Я решаю пожалеть брата и ответить без дерзости.
— Спасибо. Я с нетерпением жду встречи с мисс Хокинс.
— Не ожидай слишком многого, Джемма. Ее ум в сильном беспорядке. Иногда она говорит и делает что-нибудь просто возмутительное. Ты не привыкла к подобным вещам. И должна быть к этому готовой, проявить сдержанность.
«Я видывала такое, что ты и вообразить бы не смог, дорогой братец…»
— Да. Спасибо. Я воспользуюсь твоим советом.
Мы идем по длинному коридору; справа от нас — сплошной ряд окон, слева — двери. С потолка свисают корзинки с папоротником, придавая коридору бодрый вид. Я не знаю, чего я ожидала, как представляла себе сумасшедший дом, но такого я уж точно не предвидела. Если бы я не знала, где нахожусь, я могла бы подумать, что очутилась в закрытом лондонском клубе. Мимо проходят сиделки, молча кивая Тому, белые накрахмаленные чепцы обрамляют их лица.

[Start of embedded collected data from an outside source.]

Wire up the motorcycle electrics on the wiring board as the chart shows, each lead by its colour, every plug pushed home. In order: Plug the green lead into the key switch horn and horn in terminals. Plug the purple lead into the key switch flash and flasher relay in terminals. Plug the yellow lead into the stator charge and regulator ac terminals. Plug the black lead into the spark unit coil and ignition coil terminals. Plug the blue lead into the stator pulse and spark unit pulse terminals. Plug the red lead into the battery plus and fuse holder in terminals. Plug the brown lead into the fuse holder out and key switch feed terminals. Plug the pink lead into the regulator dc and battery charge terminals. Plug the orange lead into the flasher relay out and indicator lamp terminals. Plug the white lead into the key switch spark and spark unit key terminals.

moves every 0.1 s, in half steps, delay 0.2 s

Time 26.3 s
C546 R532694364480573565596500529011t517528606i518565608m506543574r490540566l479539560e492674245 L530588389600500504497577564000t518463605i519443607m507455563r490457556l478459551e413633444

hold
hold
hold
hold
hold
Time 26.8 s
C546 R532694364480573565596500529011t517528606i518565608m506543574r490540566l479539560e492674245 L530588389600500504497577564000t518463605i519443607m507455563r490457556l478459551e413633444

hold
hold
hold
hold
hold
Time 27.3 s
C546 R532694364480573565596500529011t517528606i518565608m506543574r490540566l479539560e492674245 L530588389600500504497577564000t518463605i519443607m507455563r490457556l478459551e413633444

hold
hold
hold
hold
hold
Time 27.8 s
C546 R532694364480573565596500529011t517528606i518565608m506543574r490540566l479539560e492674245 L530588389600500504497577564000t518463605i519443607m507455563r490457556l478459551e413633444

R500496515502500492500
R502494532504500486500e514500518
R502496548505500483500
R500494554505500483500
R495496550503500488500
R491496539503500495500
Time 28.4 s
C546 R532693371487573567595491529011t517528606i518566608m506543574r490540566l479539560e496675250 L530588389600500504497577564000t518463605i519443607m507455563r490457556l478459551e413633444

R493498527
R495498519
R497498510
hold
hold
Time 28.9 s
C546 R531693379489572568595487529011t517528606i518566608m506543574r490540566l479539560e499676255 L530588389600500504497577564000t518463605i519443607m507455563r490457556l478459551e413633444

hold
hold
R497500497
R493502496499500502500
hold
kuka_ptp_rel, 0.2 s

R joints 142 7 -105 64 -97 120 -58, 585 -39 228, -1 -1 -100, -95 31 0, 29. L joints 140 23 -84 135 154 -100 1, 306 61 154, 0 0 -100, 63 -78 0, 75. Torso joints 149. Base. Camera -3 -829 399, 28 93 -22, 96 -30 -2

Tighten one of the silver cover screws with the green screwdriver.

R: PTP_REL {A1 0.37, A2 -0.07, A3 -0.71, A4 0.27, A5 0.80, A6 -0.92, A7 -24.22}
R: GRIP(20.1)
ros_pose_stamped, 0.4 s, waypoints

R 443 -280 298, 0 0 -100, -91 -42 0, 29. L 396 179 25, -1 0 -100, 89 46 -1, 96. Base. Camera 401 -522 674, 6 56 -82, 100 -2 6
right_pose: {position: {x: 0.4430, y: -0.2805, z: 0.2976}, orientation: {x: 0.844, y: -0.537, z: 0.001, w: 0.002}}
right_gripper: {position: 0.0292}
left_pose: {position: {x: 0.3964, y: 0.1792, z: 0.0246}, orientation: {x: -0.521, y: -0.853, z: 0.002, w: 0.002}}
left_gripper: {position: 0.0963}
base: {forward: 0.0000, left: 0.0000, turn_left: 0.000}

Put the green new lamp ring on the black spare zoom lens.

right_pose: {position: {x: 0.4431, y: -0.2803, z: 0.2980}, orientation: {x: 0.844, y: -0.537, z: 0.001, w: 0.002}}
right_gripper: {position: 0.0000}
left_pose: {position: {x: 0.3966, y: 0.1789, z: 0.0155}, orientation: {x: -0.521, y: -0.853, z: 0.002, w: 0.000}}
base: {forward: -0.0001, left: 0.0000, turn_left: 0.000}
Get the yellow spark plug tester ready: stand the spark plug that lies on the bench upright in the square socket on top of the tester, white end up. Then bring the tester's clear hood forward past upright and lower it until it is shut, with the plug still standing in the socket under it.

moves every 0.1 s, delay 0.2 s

Том приводит меня в гостиную, обшитую деревянными панелями; здесь сидят несколько женщин, занятых шитьем. Одна женщина постарше, со слегка растрепанными волосами, сосредоточенно колотит по клавишам пианино; она играет какую-то детскую мелодию и напевает тихим дрожащим сопрано. В углу комнаты стоит клетка с огромным, очень красивым попугаем. Птица хрипло выкрикивает:
— Как здоровье? Как здор-ровье?
— У них есть попугай? — шепотом спрашиваю я.
Я изо всех сил стараюсь держать себя в руках и выглядеть так, будто каждый день навещаю сумасшедшие дома.
— Да. Попугаиха. Ее зовут Кассандра. Она ужасно болтлива. Она запоминает все, что говорят пациенты. Ботаника, судоходство, просто бессмысленная ерунда… Нам скоро придется и ее тоже лечить.
Как будто по сигналу, Кассандра кричит:
— Я великий поэт. Я великий поэт!
Том кивает.
— Ну вот, видишь? Один наш пациент, мистер Осборн, воображает себя поэтом, чьи стихи дорогого стоят. Он весьма недоволен, что его держат здесь, и каждый день пишет письма своему издателю и герцогу Уэльскому.
Пожилая женщина у пианино прекращает игру. Внезапно чрезвычайно разволновавшись, заламывая руки, она подходит к Тому.
— Это все сон, да? Вы знаете? — тревожно спрашивает она.
— Уверяю вас, миссис Соммерс, это все абсолютный сон.
— Они пришли, чтобы сделать мне больно? Я была очень безнравственной?
Она дергает себя за ресницы. Несколько ресничек падают ей в ладонь.
Сиделка в простом белом фартуке оказывается рядом и останавливает больную.